A democracia cristã como movimento político tem a sua origem em finais do Século XIX na sequência da revolução industrial, com a conflitualidade social emergente, que determina também o surgimento do socialismo e do proletariado a contestar o liberalismo burguês, pondo-se em causa a hegemonia da Igreja como veículo de intervenção privilegiado junto da sociedade civil. Foi uma reacção a esse movimento operário e ao socialismo que começava a dar sinais de organização e implementação, sendo um momento determinante para a teorização da democracia cristã a publicação da Encíclica do Papa Leão XIII Rerum Novarum: uma orientação da sociedade num momento conturbado da história, rejeitando os excessos do capitalismo e as ideias socialistas. A partidarização da democracia cristã ocorre com a consagração do sufrágio universal e o ingresso das massas populares na vida política, quando os partidos passaram a actuar não apenas como mecanismo de representação parlamentar, mas também como veículo de formação ideológica e de organização da sociedade. Apesar de se inspirar na doutrina social da Igreja, a democracia cristã foi um movimento político autónomo, como de resto outros movimentos que se inspiraram na mesma doutrina.

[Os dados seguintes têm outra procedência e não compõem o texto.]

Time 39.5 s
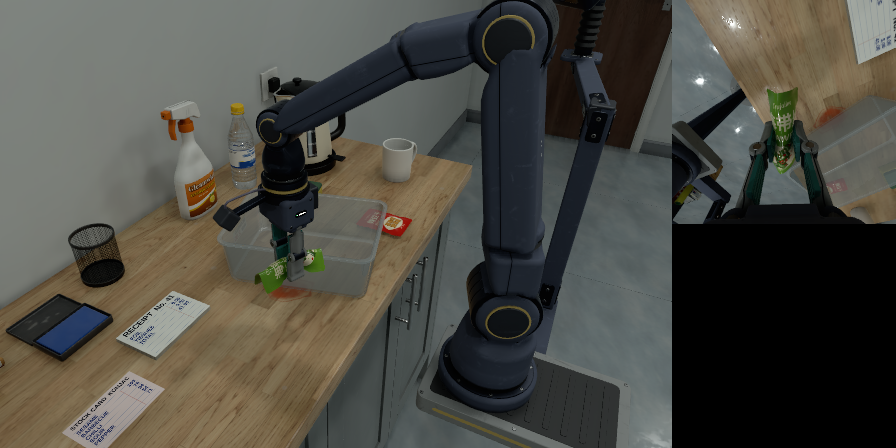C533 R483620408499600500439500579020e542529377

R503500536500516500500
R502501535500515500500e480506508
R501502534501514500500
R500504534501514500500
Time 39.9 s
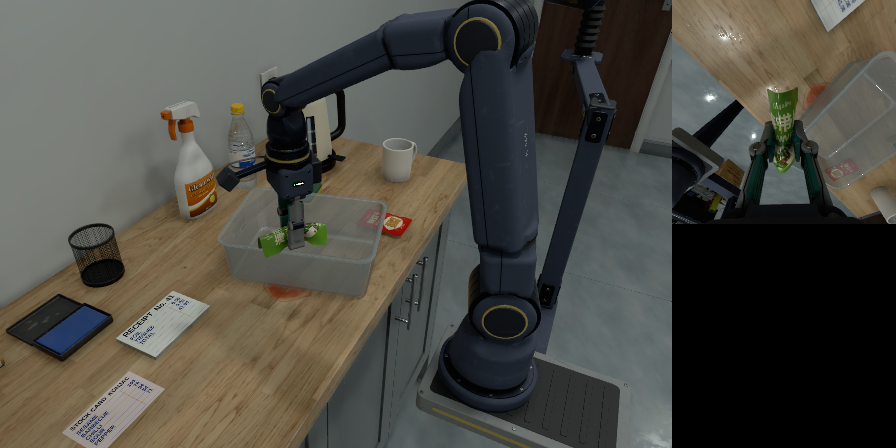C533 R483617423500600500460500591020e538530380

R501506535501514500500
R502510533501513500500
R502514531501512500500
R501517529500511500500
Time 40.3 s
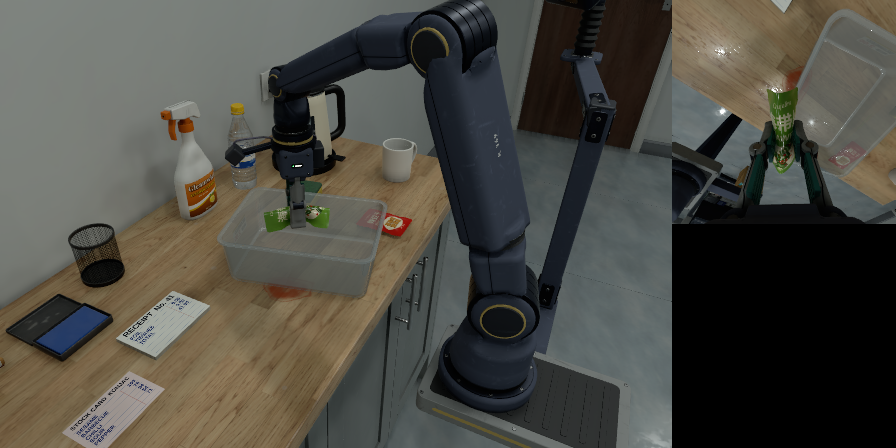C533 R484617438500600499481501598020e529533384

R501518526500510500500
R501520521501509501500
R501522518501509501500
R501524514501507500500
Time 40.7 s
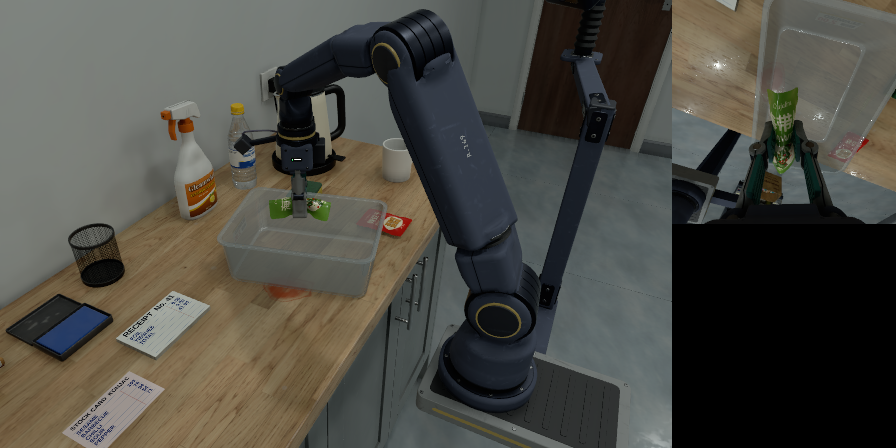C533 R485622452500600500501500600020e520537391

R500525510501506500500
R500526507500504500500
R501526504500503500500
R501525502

Em Portugal, em meados do século XIX, o surgimento da democracia cristã está ligado à promoção, pela Igreja, da construção de um corporativismo católico, sobretudo, com objectivos assistencialistas e mutualistas, visando o amparo dos operários, a difusão da instrução religiosa, o combate ao pensamento anti-clerical e a reacção ao socialismo, cujo fim doutrinário seria a destruição da sociedade, da propriedade e da família. Estes movimentos democratas-cristãos portugueses nunca foram além da realização de esporádicas conferências apologéticas e tiveram maior penetração a norte em virtude da arreigada religiosidade das populações. A certa altura, começam a ser encarados com desconfiança por se temer que instigassem a conspiração e a desobediência à autoridade civil, desconfiança esta que era também instigada pelos movimentos socialistas concorrentes. O Círculo do Porto, fundado em finais do Século XIX, logo foi apelidado de “dique ao socialismo desordeiro” e “centro de propaganda cristã” porque, mais do que a ajudar à classe operária tinha em vista contrariar a influência do socialismo e recristianizar o proletariado, em oposição às ideias subversivas socialistas. Por tais razões, associações começaram a alargar a sua intervenção a objectivos reformistas ou inter-classistas como a promoção da justiça social, a higiene e condições de trabalho, a ordem económica, a subtracção dos operários à imerecida situação de miséria a que estavam condenados, defendendo a recusa de qualquer violência, a união e o entendimento de operários e patrões. Em vez da luta de classes defendia-se a complementaridade social entre o capital e o trabalho. A composição social inicial da democracia cristã era pequeno-burguesa, chefiada pela aristocracia clerical e com feições marcadamente anticapitalistas. A estratégia assentava no incentivo à pequena empresa, à livre concorrência, ao intervencionismo supletivo do poder público, à cooperativização do consumo e da produção, o fomento às medidas de moralização social. Com o passar do tempo, estas organizações vieram a ser consideradas inúteis e caíram em declínio, tendo o seu terreno político sido ocupado por nacionalistas, socialistas e anarco-sindicalistas. Porém há que reconhecer que tiveram um papel importantíssimo de humanização das políticas e na atenção aos mais desfavorecidos.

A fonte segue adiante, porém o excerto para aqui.